When we start a work, it’s always normal for us to want to make it perfect. We don’t want other people to view it until it’s perfect.
Since I took the challenge to blog daily for a month, I have been learning to kill the perfectionist inside me — I have to, or else I won’t be able to post everyday. It would usually take around a week for me to write a post, and I wouldn’t post it until it was perfect.
If I try and make every blog post perfect then I won’t be able to publish it.
I had to learn to ship my work, even if it wasn’t perfect.
Blogging is a project, and so are other works you set your hands on. You need to learn to create deadlines and ship it in time. For me, blogging is not about ‘Post when you want to’ or ‘Post when you have something interesting thing to say’, it’s about posting on a schedule.
It turns passive project into active project which takes it to a whole new level.
Deadlines are often despised because estimation is never perfect and nobody enjoys pressure, but truth is that pressure is often required to get anything done.
It teaches us to move forward and ship it in time.
I want to make my posts perfect, but I won’t. I have been stuck on ‘perfectionism’ for a long time, and every time I get stuck, I don’t move forward. I feel demotivated to work when my work isn’t perfect.

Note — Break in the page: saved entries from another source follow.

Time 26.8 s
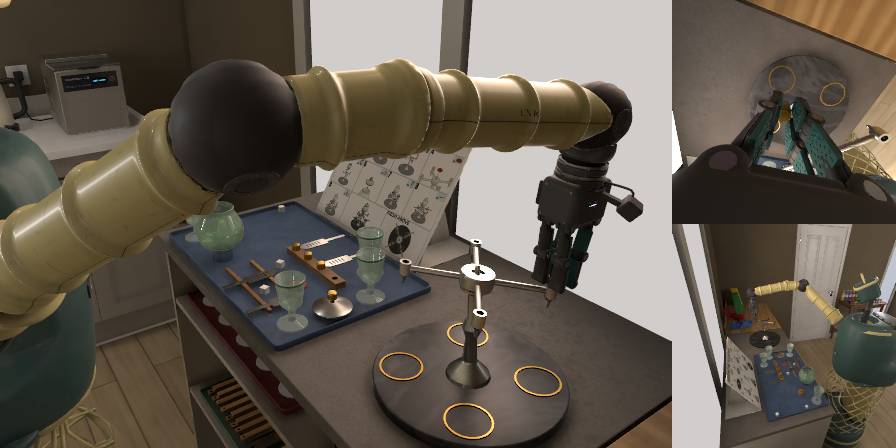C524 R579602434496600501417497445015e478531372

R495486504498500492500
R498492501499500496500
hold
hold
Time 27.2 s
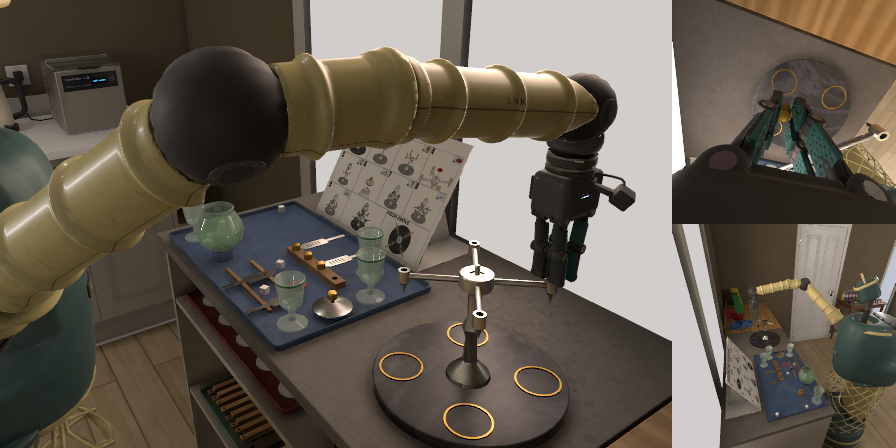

I’ve failed on many niche because I tried to make my work perfect. You go a long way to try and make a simple set of work perfect, but eventually with loads of other things along the way, you’ll lose motivation to work on it because it starts to feel overwhelming. It takes around 10,000 hours for you to be perfect on a set of skill according to Malcolm Gladwell.
It’s always better to create a habit of doing something everyday instead of doing something perfectly for 3 days and never doing it again. Starting something perfectly is a fast way to fail.
Completing work matters more than making it perfect. I really want to make this post perfect – keep good sub-headings, align everything perfectly and all. But it’s not about perfectionism. It’s about getting my voice heard, with whatever I have written.
Instead of trying to make it a absolute master-piece, it’s better to put it out and get feedback along the way.
I want to be so perfect at times that I re-write e-mails for days, until I’m satisfied with it. I want to remove that habit and establish a habit to send e-mails right away, instead of trying to make it perfect.
I’d like to cite Tynan for this one:
Not everything in life needs to be perfect. For some things, like big goals, eventual perfection is a good goal, but the individual tasks that make up progress towards that goal should often be completed to a nine out of ten. My blog is important to me, but I don’t think I’ve ever written a blog post that was a ten out of ten. I shoot for a nine, and of course fall short quite often. But what would happen if I said “ten or bust”? Well, for one, there wouldn’t be many blog posts here. I might be capable of writing a ten, but it would probably take me ten hours. I can write a nine in half an hour or less. If I had to spend ten hours on a single post, I would probably post once or twice a month instead of eight times. What’s better for readers– eight nines or one or two tens? I guess it’s subjective, but I’d take the nines from anyone I read.
Instead of taking one month to post a perfect blog post, I’d rather post a nine out of ten blog post frequently like Tynan.
Kill the perfectionist inside yourself and start shipping your work. You’ll progress much faster.